There is nothing inherently risky about scanning a QR code when you can verify that it comes from a legitimate and safe source. However, making that determination can be tricky. Like any other website link you click on, a QR code can be the first step in a malware or phishing attack. Scammers can embed malicious URLs containing malware into a QR code which could then extract data from a mobile device when scanned. It is also possible to embed a malicious URL into a QR code that directs to a phishing site, where unsuspecting users could disclose personal or financial information.

Because human eyes cannot read QR codes like we can a web link, it is easy for attackers to alter a code to point to an alternative site without being detected. While many people are aware that QR codes can open a URL, they can be less aware of the other actions that QR codes can initiate on a user’s device. This element of surprise can make QR code security threats especially problematic.

A typical attack involves placing malicious QR codes in public, sometimes covering up legitimate QR codes. Unsuspecting users who scan the code are taken to a malicious web page, leading to device compromise or a spoofed login page to steal user credentials.
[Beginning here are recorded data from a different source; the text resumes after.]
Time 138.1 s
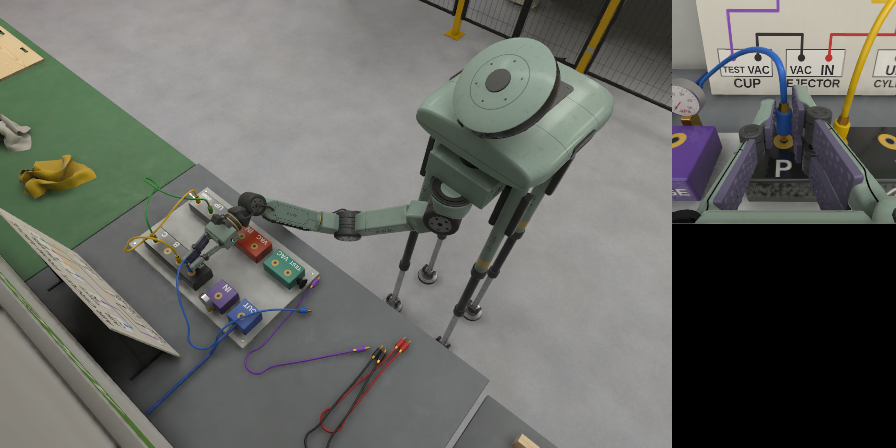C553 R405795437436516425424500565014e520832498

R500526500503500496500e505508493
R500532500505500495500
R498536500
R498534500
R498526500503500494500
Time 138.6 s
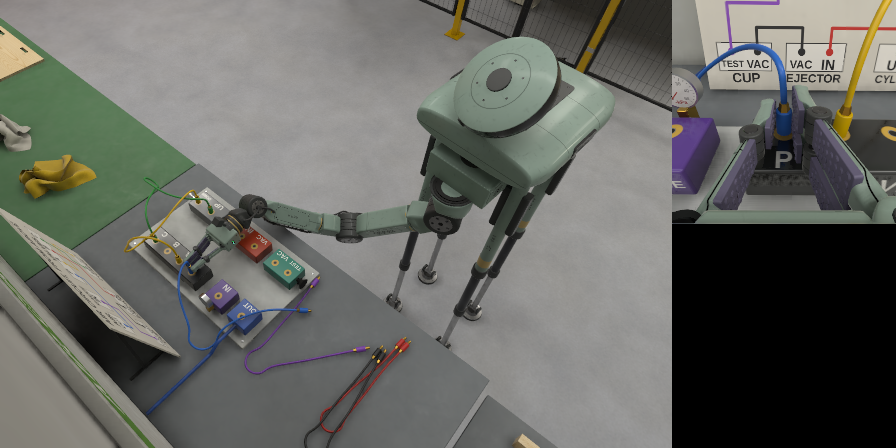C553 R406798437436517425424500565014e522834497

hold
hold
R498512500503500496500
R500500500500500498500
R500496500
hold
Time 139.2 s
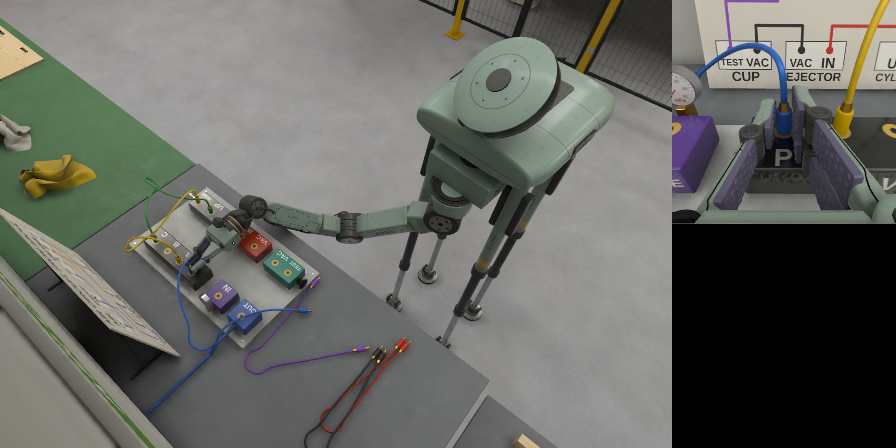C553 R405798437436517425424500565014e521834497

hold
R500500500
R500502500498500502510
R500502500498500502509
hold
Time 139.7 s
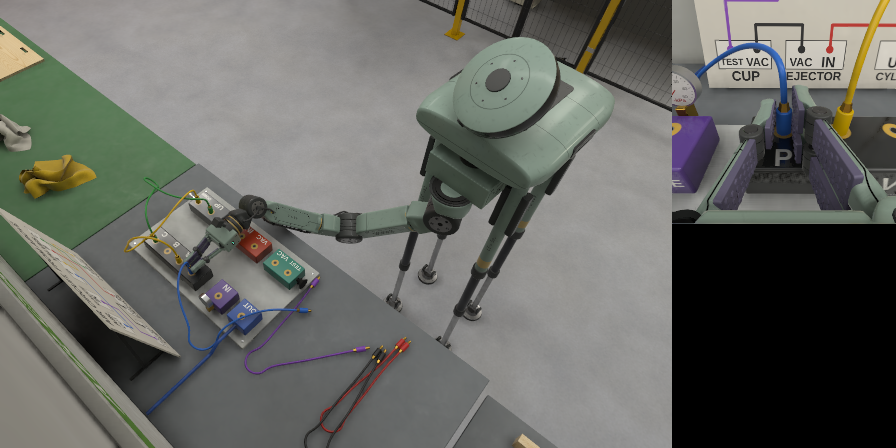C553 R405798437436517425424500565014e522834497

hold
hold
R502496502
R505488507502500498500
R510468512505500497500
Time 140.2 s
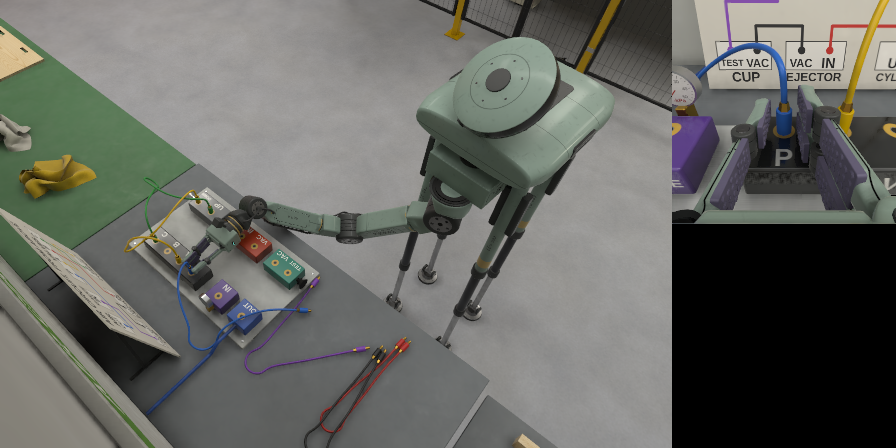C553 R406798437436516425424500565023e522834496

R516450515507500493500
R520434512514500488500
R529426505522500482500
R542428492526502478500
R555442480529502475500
Tips for using QR codes safely:

  • Stick to using QR codes from trusted sources, like your favorite restaurant or your bank. If you ever see a lonely QR code sticker at a bus stop, bathroom stall or unsolicited email DO NOT scan it.
  • Even when scanning QR codes from trusted sources, do a quick check for signs of tampering…does it look like someone has stuck something over it? Does it look like a legitimate, original advertisement?
  • Beware of “quishing.” In this type of attack, a hacker places a QR code inside an email designed to trick its recipients into opening a malicious link or attachment. Be just as cautious scanning a QR code as you would be with clicking an unknown web link.
  • Be careful downloading a QR reader app. They have been known to spread malware. Your phone’s camera works just fine. You may need to turn the QR reader option on in your camera settings for it to work automatically. Your phone’s camera will also display the full website it is linking you to before it takes you to the site.
  • Verify the company and URL match.
  • When in doubt, don’t scan the code. There should always be another way to get the information you need.